Lunch Money
5/09/2003
My youngest daughter Andrea has been struggling for the past fourteen or fifteen months to get a permanent work visa for Australia. Never mind why or how she came to pursue this endeavor, enough to say it is something she really wants to do. She has already "migrated" to Sydney, Australia and is living there on a tourist Visa awaiting final acceptance from the Australian Immigration authorities. Lo and behold three weeks ago she finally received notification that she could pick up her Visa. However she had to do it at an Australian Consulate Office outside of the Country. So----- after dutifully notifying the proper authorities of her itinerary ( as required by them) she flew it New Zealand to pick up the precious document at the Australian Consulate’s office in Auckland. Of course, things did not go as smoothly as one could hope for and I and many other well- wishers waited on pins and needles for word of her final approval. She had worked hard to get this damn thing and no bureaucrat was going to stop her.
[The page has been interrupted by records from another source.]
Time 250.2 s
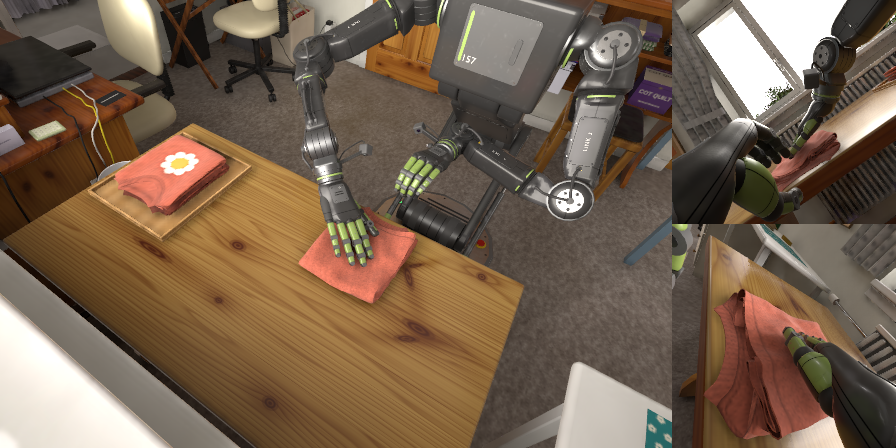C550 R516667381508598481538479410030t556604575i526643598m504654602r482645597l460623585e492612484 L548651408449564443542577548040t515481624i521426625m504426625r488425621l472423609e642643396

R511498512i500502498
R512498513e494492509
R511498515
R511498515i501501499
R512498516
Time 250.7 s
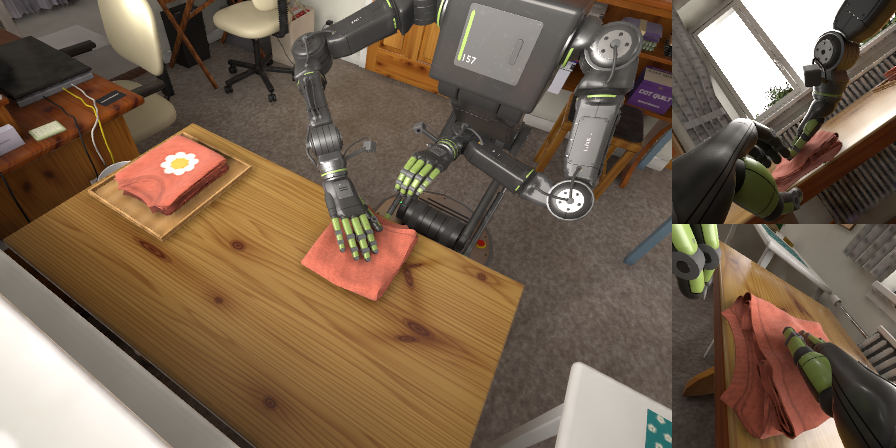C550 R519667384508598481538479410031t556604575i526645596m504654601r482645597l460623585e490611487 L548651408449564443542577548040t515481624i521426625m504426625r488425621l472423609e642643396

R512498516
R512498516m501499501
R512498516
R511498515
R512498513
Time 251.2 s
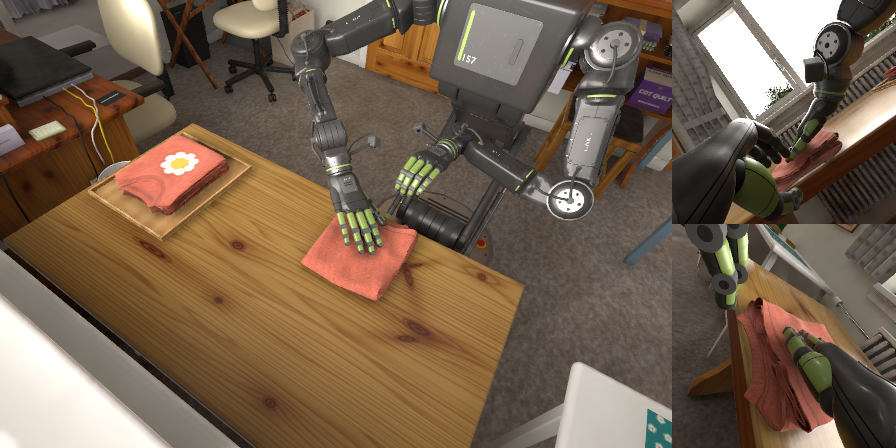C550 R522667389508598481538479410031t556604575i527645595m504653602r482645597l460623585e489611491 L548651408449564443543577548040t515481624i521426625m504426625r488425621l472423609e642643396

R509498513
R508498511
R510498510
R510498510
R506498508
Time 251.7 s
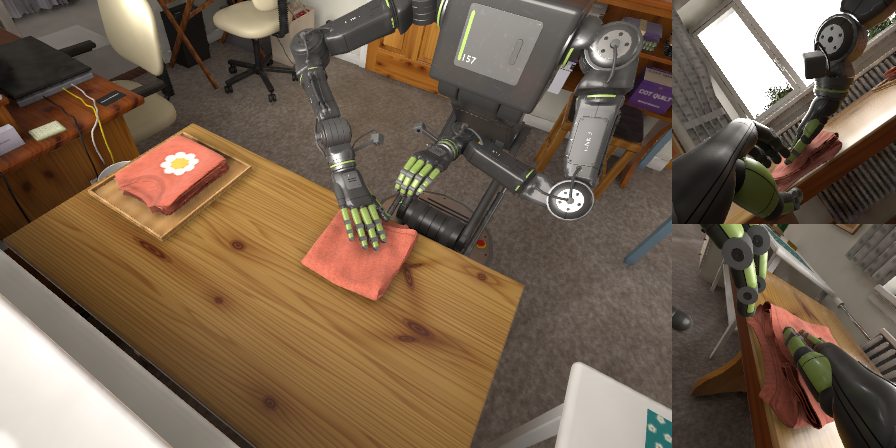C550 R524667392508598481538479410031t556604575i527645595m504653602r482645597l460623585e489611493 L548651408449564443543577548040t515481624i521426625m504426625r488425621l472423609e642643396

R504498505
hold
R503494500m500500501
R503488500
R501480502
I came home from four days in the field today and there was a printed out email message from Andrea. Visa was in hand, success at last. I could not have been happier and wanted to share my feelings with her so I took the chance to dial up her cell number ( we had spoken earlier that week so I knew it was possible to reach her). Again surprise, she answered right away. Where are you I asked, since she sounded out of breath and quite excited. Half way up a volcano on Rangitoto Island, New Zealand. Your kidding was my response. " No really" she quipped, " It’s beautiful today and I’m going to hike to the top". We talked more about the visa, her adventure, and I could hear the excitement in her voice and almost smell the fresh air of the mountain. "What a world". I told her. "I’m talking to you half way across the world while you climb a volcano. These are marvelous times". I felt a real sense of wonder and hope at what is possible with technology.
I was reminded of another time when the marvel of modern technology filled me with awe and hope. It was the middle of the cold war and pall of nuclear annihilation seemed to always hang in the background. But on one magic day, I sat with my seventyish year old grandmother in our living room and watched live, grainy TV images of Neil Armstrongs’ walk on the moon. What marvelous time and what an appropriate person to be with. This woman who in her life time had seen so much change. Airplanes, cars, TV, so much technology in such a short time. We both felt and shared a sense of awe and wonder and hope. Of course, the wonder and awe was short lived and as a Nation we soon became blasé about all the wondrous things that NASA was up to, and Viet Nam came along, and Nixon sold out the White House. etc., etc.,
And the hope faded ------------.
I finished the call and still felt elated not only at Andrea’s success and the start of a new chapter in her life, but just for a while I was hopeful with this techno world and the future it might bring. I decided to sit down with the Seattle P.I. and catch up on the news. Within three pages I had read : how the USS Lincoln rather than enter port had steamed for over 20 hours just off the San Diego coast so "W" could make a side show of his arrival on the flight deck. (this is the same guy who went AWOL for over a year from the Texas Air National Guard during the Viet Nam war) And, how the current band of idiots in the Bush administration are proposing that we scrap our treaty commitments and begin new research in and new production of nuclear arms thus thumbing our nose at the world, spending billions more dollars, and re-opening the madness that was the nuclear arms race. etc., etc.